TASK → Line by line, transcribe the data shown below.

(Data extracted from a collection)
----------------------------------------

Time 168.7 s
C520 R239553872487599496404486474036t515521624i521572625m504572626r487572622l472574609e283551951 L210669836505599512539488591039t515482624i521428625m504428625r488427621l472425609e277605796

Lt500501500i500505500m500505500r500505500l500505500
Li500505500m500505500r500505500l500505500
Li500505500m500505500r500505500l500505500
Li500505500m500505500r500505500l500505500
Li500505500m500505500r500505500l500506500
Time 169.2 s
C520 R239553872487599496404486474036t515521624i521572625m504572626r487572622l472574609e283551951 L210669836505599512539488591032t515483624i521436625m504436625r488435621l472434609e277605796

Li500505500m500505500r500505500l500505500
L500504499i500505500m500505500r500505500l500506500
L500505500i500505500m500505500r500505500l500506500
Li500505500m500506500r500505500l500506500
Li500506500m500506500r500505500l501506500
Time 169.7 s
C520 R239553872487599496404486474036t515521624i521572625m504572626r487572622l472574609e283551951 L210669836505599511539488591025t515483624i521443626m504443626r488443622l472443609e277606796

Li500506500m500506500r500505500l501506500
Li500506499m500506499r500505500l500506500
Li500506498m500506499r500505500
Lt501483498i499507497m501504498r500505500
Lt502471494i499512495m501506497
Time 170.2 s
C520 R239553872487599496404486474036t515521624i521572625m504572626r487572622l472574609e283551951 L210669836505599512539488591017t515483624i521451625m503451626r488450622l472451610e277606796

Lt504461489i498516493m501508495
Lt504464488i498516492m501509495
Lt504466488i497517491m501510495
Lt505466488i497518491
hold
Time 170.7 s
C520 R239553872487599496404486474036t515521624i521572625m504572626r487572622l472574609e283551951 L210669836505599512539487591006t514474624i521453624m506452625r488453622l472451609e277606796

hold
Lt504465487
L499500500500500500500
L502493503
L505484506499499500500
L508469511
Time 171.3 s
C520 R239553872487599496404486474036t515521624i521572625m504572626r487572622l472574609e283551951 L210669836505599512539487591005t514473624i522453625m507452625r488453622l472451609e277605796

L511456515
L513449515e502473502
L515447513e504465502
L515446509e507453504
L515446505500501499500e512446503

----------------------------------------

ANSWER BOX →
Time 168.7 s
C520 R239553872487599496404486474036t515521624i521572625m504572626r487572622l472574609e283551951 L210669836505599512539488591039t515482624i521428625m504428625r488427621l472425609e277605796

Lt500501500i500505500m500505500r500505500l500505500
Li500505500m500505500r500505500l500505500
Li500505500m500505500r500505500l500505500
Li500505500m500505500r500505500l500505500
Li500505500m500505500r500505500l500506500
Time 169.2 s
C520 R239553872487599496404486474036t515521624i521572625m504572626r487572622l472574609e283551951 L210669836505599512539488591032t515483624i521436625m504436625r488435621l472434609e277605796

Li500505500m500505500r500505500l500505500
L500504499i500505500m500505500r500505500l500506500
L500505500i500505500m500505500r500505500l500506500
Li500505500m500506500r500505500l500506500
Li500506500m500506500r500505500l501506500
Time 169.7 s
C520 R239553872487599496404486474036t515521624i521572625m504572626r487572622l472574609e283551951 L210669836505599511539488591025t515483624i521443626m504443626r488443622l472443609e277606796

Li500506500m500506500r500505500l501506500
Li500506499m500506499r500505500l500506500
Li500506498m500506499r500505500
Lt501483498i499507497m501504498r500505500
Lt502471494i499512495m501506497
Time 170.2 s
C520 R239553872487599496404486474036t515521624i521572625m504572626r487572622l472574609e283551951 L210669836505599512539488591017t515483624i521451625m503451626r488450622l472451610e277606796

Lt504461489i498516493m501508495
Lt504464488i498516492m501509495
Lt504466488i497517491m501510495
Lt505466488i497518491
hold
Time 170.7 s
C520 R239553872487599496404486474036t515521624i521572625m504572626r487572622l472574609e283551951 L210669836505599512539487591006t514474624i521453624m506452625r488453622l472451609e277606796

hold
Lt504465487
L499500500500500500500
L502493503
L505484506499499500500
L508469511
Time 171.3 s
C520 R239553872487599496404486474036t515521624i521572625m504572626r487572622l472574609e283551951 L210669836505599512539487591005t514473624i522453625m507452625r488453622l472451609e277605796

L511456515
L513449515e502473502
L515447513e504465502
L515446509e507453504
L515446505500501499500e512446503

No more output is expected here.